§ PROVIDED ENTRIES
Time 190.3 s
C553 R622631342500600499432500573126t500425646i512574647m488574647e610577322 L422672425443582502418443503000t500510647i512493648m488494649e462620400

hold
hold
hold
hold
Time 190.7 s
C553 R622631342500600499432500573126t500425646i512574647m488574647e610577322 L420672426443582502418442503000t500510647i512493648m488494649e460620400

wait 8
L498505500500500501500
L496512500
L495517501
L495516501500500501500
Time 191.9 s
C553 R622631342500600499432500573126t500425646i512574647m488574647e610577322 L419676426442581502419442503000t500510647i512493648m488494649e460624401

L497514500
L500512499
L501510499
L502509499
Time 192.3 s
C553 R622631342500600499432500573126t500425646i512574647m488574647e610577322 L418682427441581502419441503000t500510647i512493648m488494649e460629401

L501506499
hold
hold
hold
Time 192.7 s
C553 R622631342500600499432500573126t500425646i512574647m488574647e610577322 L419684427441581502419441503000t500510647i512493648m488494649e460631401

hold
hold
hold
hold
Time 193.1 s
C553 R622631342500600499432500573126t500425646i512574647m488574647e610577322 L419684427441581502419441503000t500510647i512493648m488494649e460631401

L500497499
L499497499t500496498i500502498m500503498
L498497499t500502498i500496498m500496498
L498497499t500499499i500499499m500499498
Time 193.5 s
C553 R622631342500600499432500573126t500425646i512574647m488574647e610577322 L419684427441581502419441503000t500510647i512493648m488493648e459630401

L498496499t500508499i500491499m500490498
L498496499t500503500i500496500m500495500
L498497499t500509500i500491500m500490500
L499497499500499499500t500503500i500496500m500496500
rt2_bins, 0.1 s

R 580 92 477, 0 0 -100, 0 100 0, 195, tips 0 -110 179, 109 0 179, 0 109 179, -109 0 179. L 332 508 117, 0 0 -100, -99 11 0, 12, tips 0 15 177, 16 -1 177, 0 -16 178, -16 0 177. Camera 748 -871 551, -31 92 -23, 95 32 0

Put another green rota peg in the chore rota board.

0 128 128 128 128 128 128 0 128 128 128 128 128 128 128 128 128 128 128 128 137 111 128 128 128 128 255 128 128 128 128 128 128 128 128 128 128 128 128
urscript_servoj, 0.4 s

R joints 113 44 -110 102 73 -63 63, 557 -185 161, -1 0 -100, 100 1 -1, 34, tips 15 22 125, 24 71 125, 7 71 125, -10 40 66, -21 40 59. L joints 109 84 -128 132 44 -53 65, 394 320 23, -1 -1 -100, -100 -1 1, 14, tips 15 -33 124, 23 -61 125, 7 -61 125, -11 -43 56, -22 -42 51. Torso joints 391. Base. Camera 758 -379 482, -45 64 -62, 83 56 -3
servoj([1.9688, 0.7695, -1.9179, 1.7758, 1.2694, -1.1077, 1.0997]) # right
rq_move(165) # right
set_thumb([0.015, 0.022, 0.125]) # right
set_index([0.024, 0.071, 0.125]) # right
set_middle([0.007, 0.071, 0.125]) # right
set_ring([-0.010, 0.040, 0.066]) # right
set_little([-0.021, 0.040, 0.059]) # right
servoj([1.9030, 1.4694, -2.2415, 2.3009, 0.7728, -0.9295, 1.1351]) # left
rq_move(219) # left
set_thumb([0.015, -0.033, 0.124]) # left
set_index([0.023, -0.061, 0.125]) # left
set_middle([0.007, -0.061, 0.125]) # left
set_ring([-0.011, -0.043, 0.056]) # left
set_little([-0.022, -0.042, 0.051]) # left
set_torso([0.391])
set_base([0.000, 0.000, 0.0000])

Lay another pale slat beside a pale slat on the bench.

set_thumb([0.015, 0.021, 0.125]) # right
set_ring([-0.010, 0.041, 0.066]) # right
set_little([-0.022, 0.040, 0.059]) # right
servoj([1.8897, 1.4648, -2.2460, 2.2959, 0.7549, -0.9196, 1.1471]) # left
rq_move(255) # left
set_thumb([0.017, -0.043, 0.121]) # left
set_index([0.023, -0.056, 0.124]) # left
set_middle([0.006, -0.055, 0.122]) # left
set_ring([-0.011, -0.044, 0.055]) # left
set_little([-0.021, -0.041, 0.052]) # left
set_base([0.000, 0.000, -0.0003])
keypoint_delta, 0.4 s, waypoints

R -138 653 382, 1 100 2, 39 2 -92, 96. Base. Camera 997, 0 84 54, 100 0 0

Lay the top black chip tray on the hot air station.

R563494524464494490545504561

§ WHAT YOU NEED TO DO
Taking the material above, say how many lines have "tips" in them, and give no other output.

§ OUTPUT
2